E há uma música da “Primeira vez”, ou das muitas primeiras vezes que todos temos e lembramos de como sentimos saudade dessa sensação, e é uma festa ouvir devaneios parvinhos. Mais do que saudades do momento, sentimos falta da sensação…A sensação de estarmos vivos.

A voz muda, o corpo transforma-se, o apetite é de “um trator” e depois somos só nós. Nós a vivermos connosco mesmos, quando descobrimos o que isso é, se é que alguma vez descobrimos.

Retomam-se os diários, os blogs e, pelo meio faz-se um boomerang. Que a adolescência de hoje não é igual à de ontem mas, vai-se a ver, no essencial, as sensações são as mesmas.

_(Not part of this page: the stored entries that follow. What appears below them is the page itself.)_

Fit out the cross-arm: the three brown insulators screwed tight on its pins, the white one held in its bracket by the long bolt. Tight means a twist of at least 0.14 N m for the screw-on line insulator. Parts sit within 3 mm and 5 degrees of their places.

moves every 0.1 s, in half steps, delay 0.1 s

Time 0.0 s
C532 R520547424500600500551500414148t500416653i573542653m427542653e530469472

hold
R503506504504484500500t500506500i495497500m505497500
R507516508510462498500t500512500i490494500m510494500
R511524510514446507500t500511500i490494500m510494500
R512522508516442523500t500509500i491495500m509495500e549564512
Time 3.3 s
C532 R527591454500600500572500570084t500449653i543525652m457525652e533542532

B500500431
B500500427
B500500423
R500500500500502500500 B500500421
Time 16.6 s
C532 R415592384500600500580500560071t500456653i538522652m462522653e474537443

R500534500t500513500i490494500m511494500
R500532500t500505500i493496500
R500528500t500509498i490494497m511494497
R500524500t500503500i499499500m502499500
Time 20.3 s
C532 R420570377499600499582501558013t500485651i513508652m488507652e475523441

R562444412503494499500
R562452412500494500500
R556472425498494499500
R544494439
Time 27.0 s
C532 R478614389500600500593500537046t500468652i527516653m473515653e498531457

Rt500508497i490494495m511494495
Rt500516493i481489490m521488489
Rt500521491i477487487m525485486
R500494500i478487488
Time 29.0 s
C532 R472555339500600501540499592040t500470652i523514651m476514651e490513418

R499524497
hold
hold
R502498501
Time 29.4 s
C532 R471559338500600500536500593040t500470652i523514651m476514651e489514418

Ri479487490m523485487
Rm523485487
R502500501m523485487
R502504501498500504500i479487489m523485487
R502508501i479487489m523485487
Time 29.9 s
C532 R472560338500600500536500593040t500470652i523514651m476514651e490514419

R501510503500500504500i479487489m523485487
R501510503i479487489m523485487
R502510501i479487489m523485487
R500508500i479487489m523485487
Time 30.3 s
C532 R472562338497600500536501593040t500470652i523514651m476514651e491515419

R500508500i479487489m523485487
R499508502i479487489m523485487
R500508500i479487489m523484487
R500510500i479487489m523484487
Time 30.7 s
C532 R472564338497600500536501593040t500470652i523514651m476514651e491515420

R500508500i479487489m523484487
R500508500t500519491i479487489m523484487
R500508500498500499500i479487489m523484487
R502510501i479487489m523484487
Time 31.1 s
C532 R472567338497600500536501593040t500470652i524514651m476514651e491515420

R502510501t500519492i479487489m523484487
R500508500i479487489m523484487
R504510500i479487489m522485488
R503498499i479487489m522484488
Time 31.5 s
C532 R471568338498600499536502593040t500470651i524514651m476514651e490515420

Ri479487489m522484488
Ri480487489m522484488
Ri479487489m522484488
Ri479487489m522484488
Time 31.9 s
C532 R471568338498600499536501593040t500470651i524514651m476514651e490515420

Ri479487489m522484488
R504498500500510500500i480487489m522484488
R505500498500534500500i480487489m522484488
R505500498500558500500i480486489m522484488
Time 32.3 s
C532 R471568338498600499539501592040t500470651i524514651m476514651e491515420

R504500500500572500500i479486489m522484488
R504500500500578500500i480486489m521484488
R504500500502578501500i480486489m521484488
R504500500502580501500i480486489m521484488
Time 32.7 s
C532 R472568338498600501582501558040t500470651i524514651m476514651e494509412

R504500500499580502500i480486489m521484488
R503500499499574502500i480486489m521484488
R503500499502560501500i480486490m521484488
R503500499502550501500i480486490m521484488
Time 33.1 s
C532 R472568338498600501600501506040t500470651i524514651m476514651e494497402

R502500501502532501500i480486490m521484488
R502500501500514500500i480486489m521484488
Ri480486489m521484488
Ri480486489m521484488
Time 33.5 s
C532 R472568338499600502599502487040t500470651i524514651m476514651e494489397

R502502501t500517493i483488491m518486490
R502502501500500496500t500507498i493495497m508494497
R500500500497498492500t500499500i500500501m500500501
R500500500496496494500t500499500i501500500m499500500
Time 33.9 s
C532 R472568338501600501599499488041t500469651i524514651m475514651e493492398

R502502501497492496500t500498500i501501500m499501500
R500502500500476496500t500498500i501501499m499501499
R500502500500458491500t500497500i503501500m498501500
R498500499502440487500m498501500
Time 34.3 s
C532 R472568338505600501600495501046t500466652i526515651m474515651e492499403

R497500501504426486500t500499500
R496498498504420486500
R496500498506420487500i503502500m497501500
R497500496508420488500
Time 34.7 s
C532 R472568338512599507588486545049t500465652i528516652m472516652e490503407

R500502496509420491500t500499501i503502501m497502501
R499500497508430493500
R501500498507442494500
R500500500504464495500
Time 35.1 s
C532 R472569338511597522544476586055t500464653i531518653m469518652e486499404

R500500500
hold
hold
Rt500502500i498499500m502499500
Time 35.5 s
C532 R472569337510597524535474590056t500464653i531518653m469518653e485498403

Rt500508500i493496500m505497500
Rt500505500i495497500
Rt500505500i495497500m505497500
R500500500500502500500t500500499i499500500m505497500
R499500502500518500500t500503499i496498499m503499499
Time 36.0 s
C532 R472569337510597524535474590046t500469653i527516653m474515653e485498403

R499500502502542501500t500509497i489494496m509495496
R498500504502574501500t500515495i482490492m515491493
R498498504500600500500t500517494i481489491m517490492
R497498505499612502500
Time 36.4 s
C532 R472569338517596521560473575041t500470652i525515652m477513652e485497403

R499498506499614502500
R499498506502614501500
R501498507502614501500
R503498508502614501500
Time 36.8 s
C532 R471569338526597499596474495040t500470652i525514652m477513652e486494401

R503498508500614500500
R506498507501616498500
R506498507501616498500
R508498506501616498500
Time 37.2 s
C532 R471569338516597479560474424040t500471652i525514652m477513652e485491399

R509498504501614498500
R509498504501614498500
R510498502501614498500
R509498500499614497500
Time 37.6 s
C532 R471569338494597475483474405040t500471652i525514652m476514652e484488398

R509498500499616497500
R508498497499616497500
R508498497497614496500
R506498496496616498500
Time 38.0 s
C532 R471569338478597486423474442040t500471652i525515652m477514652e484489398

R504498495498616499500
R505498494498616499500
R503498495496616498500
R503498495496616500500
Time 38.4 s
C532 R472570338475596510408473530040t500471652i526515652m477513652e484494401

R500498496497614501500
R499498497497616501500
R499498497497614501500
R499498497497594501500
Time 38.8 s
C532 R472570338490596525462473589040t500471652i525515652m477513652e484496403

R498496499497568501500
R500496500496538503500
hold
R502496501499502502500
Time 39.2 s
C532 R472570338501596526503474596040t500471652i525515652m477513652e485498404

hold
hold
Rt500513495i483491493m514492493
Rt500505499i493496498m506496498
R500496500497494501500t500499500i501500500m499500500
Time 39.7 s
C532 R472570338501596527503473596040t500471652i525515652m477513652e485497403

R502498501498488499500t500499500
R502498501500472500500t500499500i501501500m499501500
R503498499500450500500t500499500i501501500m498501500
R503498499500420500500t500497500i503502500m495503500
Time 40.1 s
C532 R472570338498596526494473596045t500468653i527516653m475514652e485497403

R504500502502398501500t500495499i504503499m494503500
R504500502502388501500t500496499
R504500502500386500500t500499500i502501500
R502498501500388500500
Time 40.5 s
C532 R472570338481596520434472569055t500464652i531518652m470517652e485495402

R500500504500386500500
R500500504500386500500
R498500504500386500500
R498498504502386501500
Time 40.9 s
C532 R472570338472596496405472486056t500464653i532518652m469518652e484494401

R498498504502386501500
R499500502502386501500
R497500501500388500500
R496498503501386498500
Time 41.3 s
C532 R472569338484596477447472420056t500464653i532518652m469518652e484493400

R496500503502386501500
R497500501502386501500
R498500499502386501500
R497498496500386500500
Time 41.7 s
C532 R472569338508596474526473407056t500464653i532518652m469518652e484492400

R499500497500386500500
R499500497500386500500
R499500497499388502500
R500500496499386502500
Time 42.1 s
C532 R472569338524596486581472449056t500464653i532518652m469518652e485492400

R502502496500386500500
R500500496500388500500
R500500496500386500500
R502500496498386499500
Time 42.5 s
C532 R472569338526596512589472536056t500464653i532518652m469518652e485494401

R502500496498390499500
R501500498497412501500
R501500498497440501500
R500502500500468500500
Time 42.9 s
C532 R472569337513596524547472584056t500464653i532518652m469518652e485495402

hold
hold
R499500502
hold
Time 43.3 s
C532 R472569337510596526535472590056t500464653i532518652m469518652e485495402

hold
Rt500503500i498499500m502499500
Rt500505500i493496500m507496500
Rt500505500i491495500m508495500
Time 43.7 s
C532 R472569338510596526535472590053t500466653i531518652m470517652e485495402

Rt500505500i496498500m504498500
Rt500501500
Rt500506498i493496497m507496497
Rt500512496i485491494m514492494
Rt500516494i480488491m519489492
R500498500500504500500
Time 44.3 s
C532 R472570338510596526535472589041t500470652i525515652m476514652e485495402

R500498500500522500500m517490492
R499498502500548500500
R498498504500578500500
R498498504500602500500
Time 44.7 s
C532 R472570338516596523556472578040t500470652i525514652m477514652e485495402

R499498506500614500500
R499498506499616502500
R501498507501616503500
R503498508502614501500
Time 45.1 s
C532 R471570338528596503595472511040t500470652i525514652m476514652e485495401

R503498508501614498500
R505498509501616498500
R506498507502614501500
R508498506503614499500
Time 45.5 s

Mudam as datas do calendário, como no espetáculo, agora estamos em Agosto, agora em Setembro, agora no primeiro beijo, agora a discutir com a mãe, agora a fugir de casa, com data de regresso marcada, para aquele encontro que não pode esperar, agora estamos a viajar, agora falamos do nosso tio incrível que nos compreende, agora a experimentar tudo o que há para experimentar, agora com paragem para comer estrelitas e pizzas, mais que muitas, enquanto falamos de canções, daquelas canções incríveis de outros tempos.

Que bom rever a Carla Galvão, não lhe poupamos elogios na peça do teatro meridional e não será agora que o faremos. Continua expressiva, colocação de voz impecável, o corpo a dizer que sim ao pensamento e a ser o que ela quiser. E canta bem, pois.

Temos direito a medley no final, à Manuela Azevedo a saltar à corda e ainda fazemos uma passagem pelo Perú.

A peça é divertida qb, cirúrgica no diagnóstico da patologia adolescente, nostálgica sem ser enfadonha, e o imberbe é mesmo delicioso, que isto de ser jovem nunca fez mal a ninguém.

Assim sendo, venham andar na montanha russa até dia 27 de março. Viver sem loops é um tédio inacreditável e, lá pelo meio encontram aquela peça que dá estabilidade à montanha. Adolescentes ou vamos ser, ou somos, ou fomos e, em bom rigor, seremos sempre. Não há que enganar. Só não podem debruçar-se. É esta viagem pelo tempo, uma aposta ganha da encenação do Miguel Fragata, com todas as emoções que quiserem, que o Teatro D. Maria II vos propõe.

Na dúvida, tomem uma pastilha para enjoos e se as vossas chaves caírem lá de cima, há sempre hipótese de alguém as apanhar ou de estarem lá quando voltarem… Vá, é respirar fundo… Vai correr tudo bem…

Por defeito profissional, Joana Neto escreve de acordo com o desacordo ortográfico.